Inside sport: Racing against time

Sport

WITH only six weeks before Zimbabwe takes on Lesotho in a 2026 World Cup qualifier, Zimbabweans are still in the dark as to who the coach of the Warriors will be.

What is even disheartening is that those in charge of Zimbabwean football — the Zifa normalisation committee (NC) — do not seem to understand the urgency of this coaching matter.

The situation has been made worse by the exchange of verbal blows between interim Warriors coach Norman Mapeza and player Jordan Zemura, who plays for Udinese in the Serie A in Italy.

Word was that the NC wanted Mapeza to continue as the Zimbabwe coach, but the developments over the past week could have sent those plans to the canvas.

Whatever the case is, word should sink into the heads of the NC that time is running out and the coach needs time to identify the players he needs for the Lesotho game and the one that follows against South Africa.

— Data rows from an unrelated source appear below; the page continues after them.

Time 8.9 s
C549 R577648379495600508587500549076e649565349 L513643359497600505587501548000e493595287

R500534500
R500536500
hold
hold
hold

Unless, of course, the NC wants to follow their known practice of picking the team and then giving it to the coach to produce acceptable results.

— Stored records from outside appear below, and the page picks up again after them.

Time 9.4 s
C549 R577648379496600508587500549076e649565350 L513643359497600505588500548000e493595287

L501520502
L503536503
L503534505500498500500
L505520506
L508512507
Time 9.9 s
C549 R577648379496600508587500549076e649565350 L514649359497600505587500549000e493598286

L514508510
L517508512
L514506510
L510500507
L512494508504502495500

This has proved to be a recipe for disaster as evidenced by what happened to the Warriors and the Young Warriors at the Four-Nations Tournament in Malawi where Zifa selected the team for Mapeza.

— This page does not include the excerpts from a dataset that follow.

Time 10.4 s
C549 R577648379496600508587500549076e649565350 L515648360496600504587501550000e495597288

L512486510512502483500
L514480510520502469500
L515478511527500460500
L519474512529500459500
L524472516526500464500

What the NC should also understand is that the team manager and the Zifa offices also need time to contact the players and their clubs in time so that the coach knows who is available and who is not.

We would have thought that the NC are busy with something else, but a look at their mandated Zifa restructuring exercise shows that nothing there too is happening.

Instead, they are on a countrywide merry-go-round randomly distributing football equipment instead of setting up structures at area zone and district level.

Zimbabwe needs to win both matches against the Likuena and Bafana Bafana or at least pick up four points to stay on the road to qualification for the 2026 World Cup.

The Warriors picked up two points in drawn matches against Rwanda and Nigeria but there is a school of thought that believes Zimbabwe could have won against the Super Eagles had they played at the National Sports Stadium.

Zimbabwe played their home game against Nigeria at the Huye Stadium in Rwanda and are also likely to play South Africa in a foreign land as the National Sports Stadium is still not yet ready.

The feeling, however, is that the Warriors should play Bafana Bafana in Francistown, Botswana, rather than give the South Africans the advantage by staging their game in that country.

The issue of stadiums, though, is another story, but what we hope is that the NC will come to the realisation of the urgency of the immediate appointment of the national coach and swing into action.

What, however, they should be warned against is to come up with a coach similar to Zdravko Logarusic.